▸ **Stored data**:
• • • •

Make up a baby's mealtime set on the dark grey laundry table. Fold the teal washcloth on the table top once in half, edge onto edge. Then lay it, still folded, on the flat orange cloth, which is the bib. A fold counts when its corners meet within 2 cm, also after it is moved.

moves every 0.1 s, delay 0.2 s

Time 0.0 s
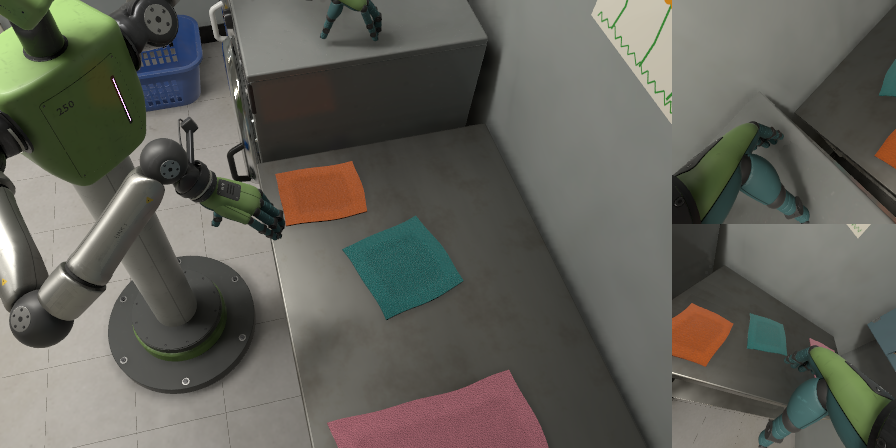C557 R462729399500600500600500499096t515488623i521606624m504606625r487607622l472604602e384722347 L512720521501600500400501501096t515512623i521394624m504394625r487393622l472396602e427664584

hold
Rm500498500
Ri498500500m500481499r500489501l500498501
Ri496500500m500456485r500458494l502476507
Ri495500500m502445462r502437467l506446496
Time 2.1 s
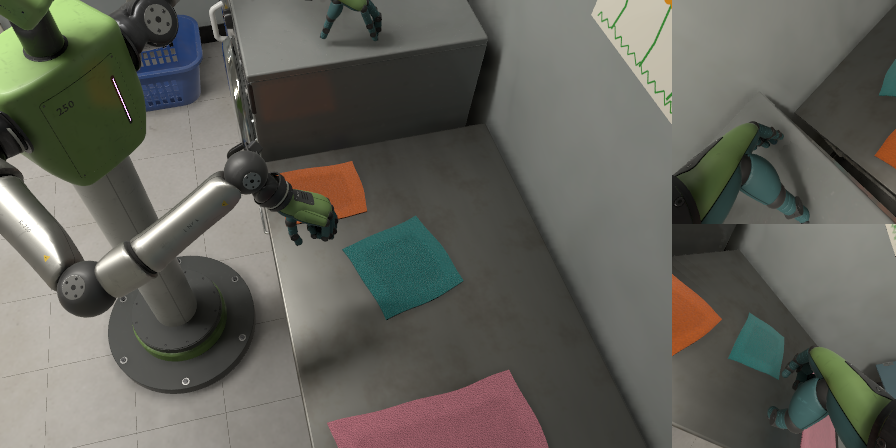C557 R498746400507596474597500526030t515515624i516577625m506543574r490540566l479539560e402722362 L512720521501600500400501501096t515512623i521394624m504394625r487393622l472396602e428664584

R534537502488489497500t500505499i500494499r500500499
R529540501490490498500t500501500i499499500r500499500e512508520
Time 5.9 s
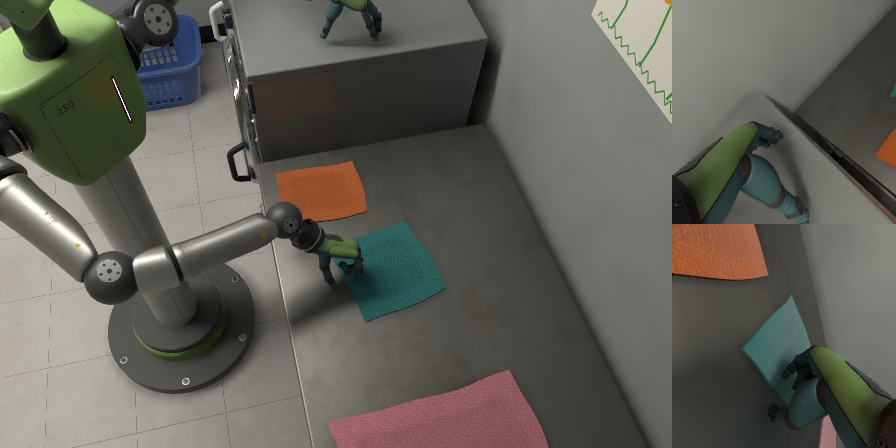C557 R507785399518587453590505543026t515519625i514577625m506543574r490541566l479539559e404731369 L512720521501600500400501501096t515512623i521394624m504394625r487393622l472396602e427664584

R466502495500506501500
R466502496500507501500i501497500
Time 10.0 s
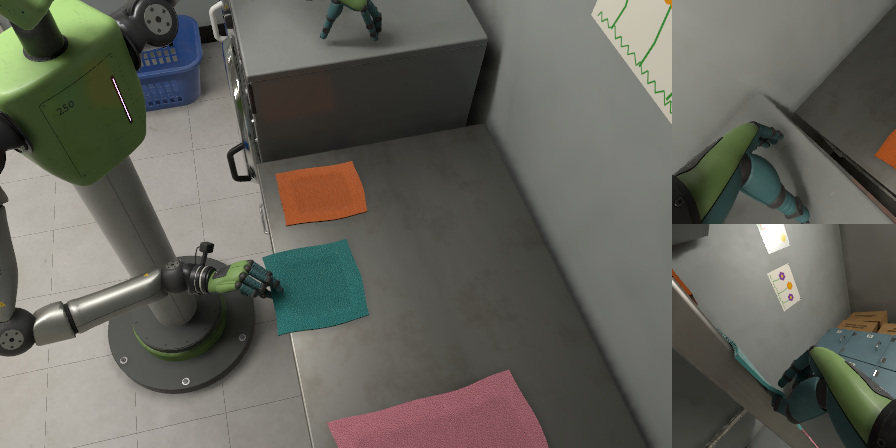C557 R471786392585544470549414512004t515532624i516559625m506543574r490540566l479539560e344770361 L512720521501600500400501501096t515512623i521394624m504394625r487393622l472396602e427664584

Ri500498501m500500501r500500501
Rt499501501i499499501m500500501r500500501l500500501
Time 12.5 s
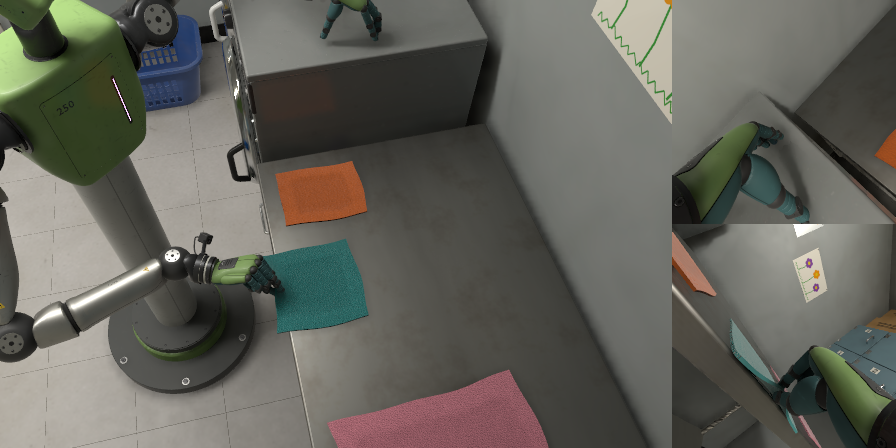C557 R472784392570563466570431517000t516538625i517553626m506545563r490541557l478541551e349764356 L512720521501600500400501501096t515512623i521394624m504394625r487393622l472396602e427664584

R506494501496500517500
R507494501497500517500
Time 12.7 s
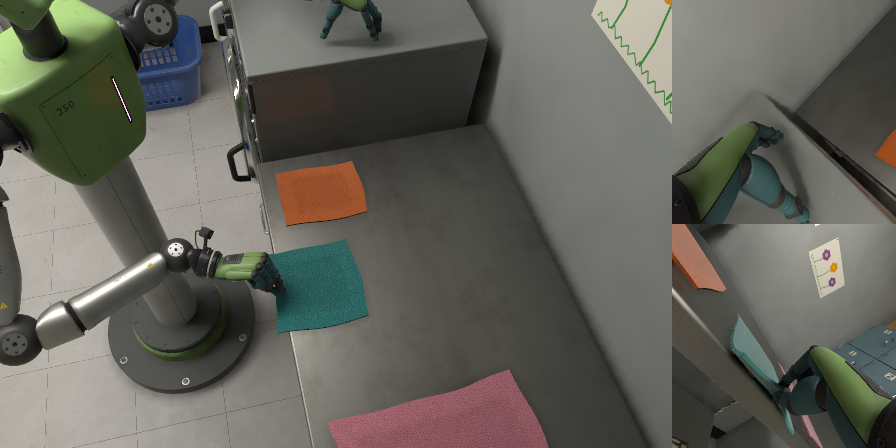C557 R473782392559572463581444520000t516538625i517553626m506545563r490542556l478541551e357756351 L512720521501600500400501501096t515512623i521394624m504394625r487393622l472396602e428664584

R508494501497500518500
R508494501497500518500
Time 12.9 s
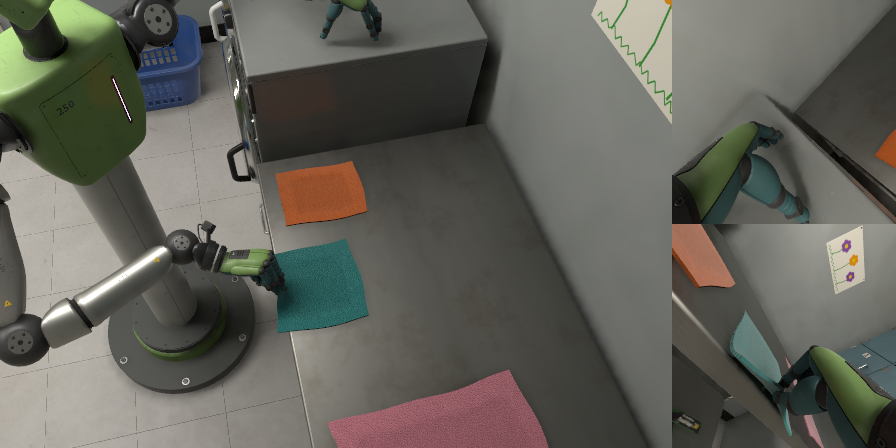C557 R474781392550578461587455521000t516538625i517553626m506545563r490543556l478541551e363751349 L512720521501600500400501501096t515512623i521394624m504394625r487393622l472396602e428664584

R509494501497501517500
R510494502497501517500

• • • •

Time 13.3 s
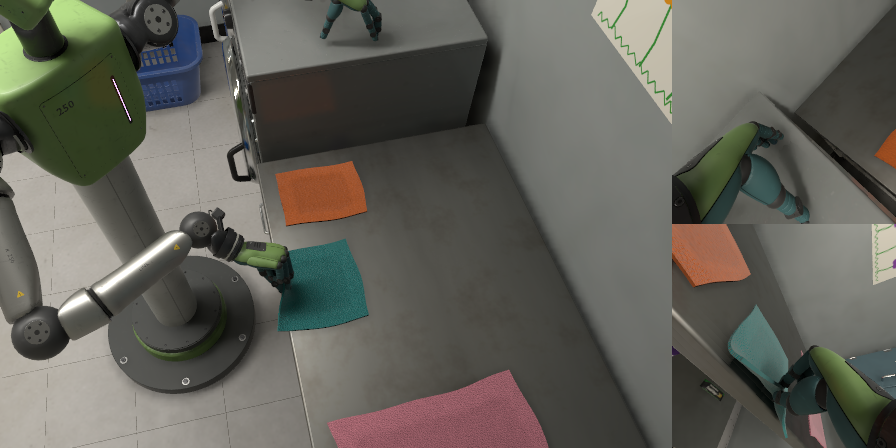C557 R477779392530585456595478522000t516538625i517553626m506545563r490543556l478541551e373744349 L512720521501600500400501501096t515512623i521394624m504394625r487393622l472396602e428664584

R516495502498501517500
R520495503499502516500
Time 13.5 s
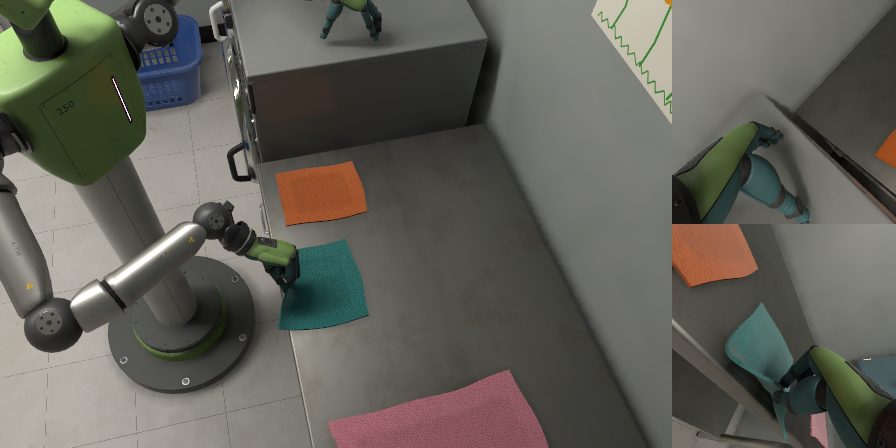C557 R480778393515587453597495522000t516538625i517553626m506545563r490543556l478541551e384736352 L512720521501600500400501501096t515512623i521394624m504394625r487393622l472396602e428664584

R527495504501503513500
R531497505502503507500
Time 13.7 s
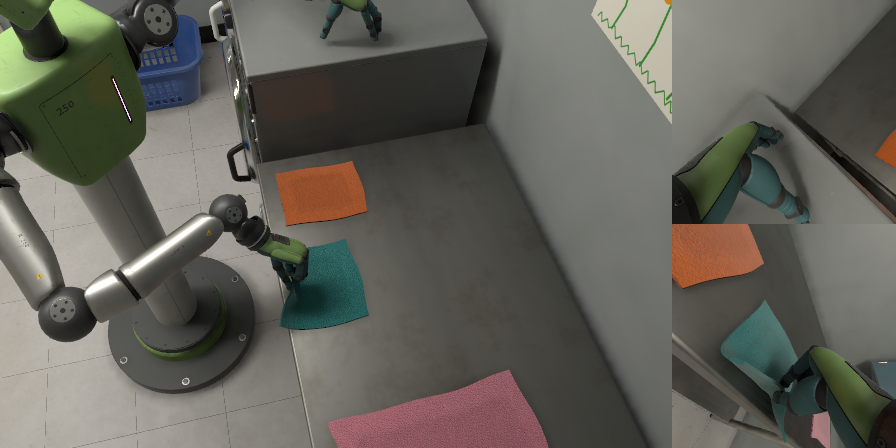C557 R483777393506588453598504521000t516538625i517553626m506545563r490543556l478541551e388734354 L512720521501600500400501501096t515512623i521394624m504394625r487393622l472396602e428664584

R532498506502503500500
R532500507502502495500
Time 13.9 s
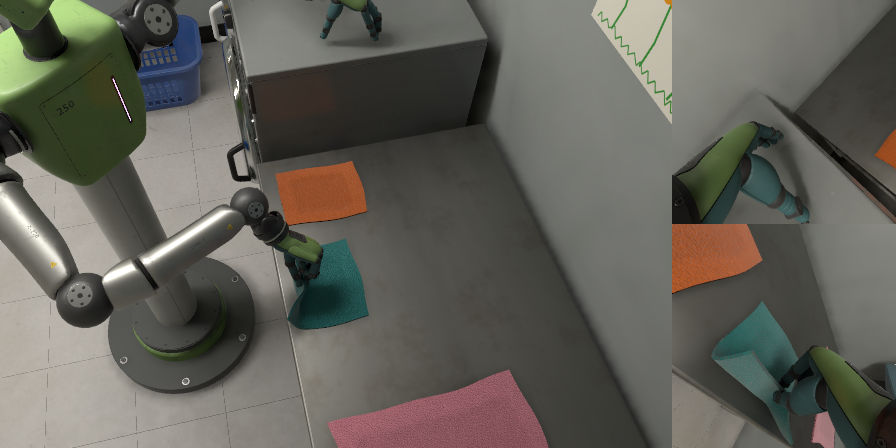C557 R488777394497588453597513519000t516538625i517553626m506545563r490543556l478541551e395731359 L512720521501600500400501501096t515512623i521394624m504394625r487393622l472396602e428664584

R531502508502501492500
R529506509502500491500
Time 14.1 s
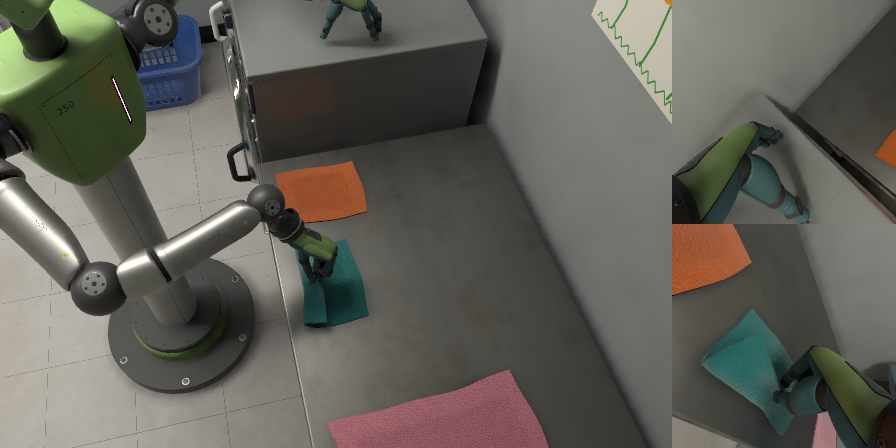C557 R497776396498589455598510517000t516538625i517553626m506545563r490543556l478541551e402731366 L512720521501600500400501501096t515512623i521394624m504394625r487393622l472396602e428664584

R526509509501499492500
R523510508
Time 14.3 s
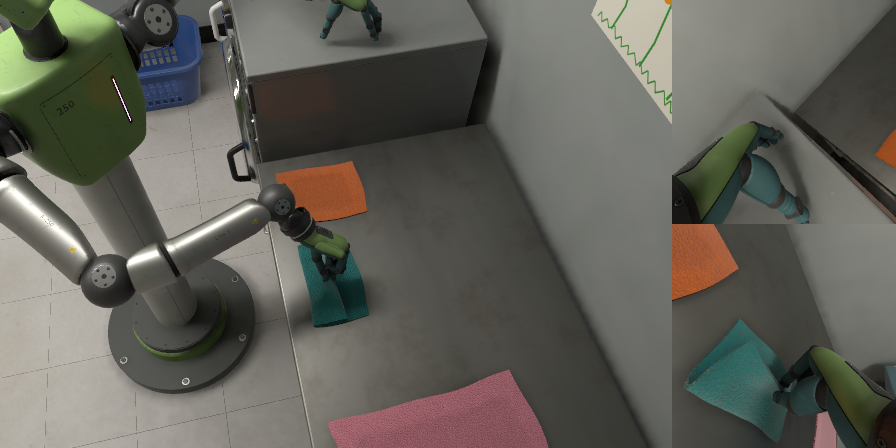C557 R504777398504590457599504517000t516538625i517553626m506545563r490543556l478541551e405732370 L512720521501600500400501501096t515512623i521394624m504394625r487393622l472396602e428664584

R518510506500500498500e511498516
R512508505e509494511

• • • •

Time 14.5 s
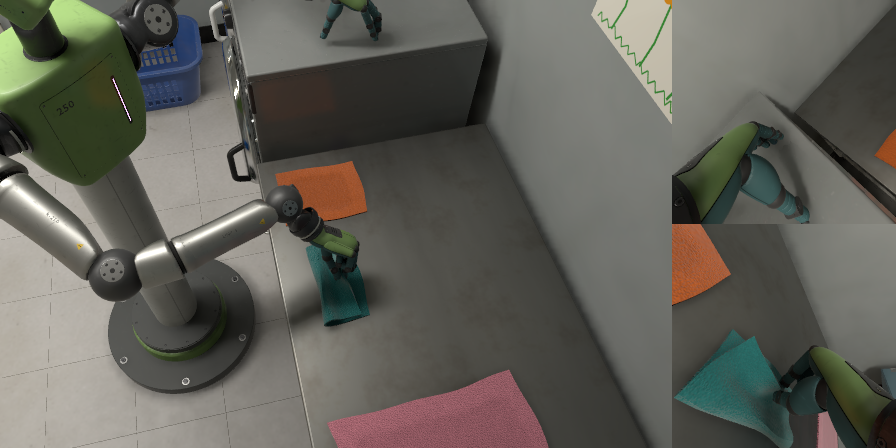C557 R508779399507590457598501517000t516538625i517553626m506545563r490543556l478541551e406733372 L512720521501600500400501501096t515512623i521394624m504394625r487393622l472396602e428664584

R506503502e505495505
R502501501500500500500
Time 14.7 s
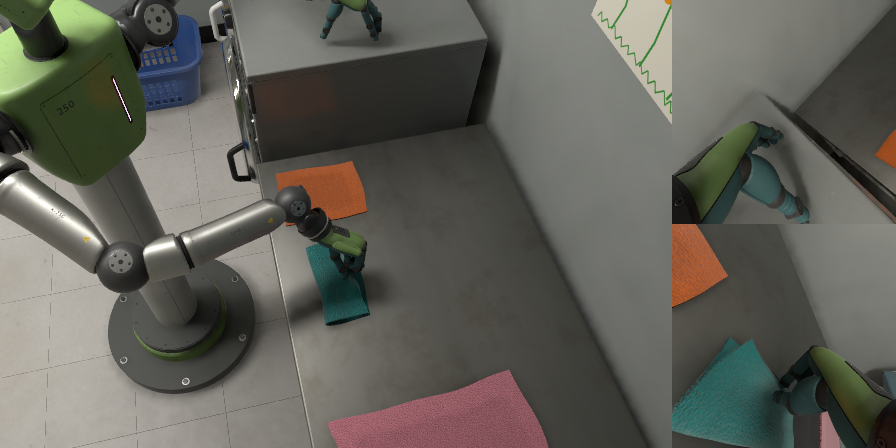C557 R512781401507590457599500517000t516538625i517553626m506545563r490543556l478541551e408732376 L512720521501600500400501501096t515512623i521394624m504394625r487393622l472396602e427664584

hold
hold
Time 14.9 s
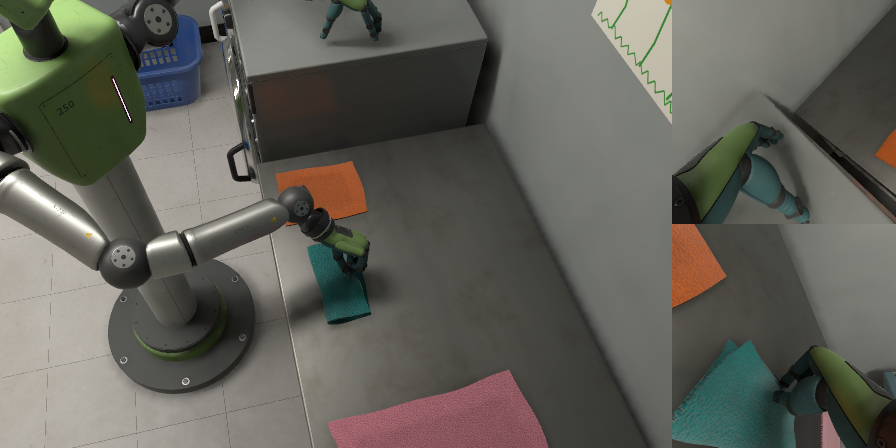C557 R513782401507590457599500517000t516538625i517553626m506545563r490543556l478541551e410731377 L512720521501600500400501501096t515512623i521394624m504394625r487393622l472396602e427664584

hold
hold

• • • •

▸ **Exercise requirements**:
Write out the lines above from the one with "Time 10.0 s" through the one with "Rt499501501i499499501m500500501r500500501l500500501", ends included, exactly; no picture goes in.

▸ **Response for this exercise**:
Time 10.0 s
C557 R471786392585544470549414512004t515532624i516559625m506543574r490540566l479539560e344770361 L512720521501600500400501501096t515512623i521394624m504394625r487393622l472396602e427664584

Ri500498501m500500501r500500501
Rt499501501i499499501m500500501r500500501l500500501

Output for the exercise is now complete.